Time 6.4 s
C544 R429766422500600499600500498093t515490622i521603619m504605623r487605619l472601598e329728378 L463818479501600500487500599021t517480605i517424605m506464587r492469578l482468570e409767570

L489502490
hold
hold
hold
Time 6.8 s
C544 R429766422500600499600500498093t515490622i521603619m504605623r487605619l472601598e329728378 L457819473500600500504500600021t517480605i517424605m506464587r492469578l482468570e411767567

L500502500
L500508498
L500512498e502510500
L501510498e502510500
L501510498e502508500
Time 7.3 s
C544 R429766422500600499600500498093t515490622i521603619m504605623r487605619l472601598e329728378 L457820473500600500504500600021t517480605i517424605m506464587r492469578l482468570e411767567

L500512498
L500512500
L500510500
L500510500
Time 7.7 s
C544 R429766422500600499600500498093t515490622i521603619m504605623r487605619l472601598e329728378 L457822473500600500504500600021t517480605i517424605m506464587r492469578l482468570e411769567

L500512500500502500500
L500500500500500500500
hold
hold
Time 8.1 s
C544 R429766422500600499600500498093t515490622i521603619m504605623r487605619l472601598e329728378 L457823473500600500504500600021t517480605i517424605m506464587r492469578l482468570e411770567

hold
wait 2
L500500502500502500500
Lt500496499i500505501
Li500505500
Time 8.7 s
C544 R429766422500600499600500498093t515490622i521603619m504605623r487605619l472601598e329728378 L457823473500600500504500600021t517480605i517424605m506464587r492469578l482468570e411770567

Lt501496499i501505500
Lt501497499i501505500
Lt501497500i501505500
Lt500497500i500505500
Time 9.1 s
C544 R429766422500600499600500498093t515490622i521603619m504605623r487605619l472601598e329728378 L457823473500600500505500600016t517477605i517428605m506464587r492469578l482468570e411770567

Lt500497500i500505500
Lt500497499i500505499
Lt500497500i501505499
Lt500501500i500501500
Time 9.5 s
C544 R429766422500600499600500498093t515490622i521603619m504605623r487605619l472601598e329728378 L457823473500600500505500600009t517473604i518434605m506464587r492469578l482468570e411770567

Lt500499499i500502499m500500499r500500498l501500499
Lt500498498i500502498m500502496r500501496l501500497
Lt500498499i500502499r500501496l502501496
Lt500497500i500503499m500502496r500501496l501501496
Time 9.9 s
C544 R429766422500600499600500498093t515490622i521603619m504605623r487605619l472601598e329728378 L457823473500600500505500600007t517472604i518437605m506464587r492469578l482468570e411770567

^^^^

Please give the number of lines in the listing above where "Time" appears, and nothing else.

9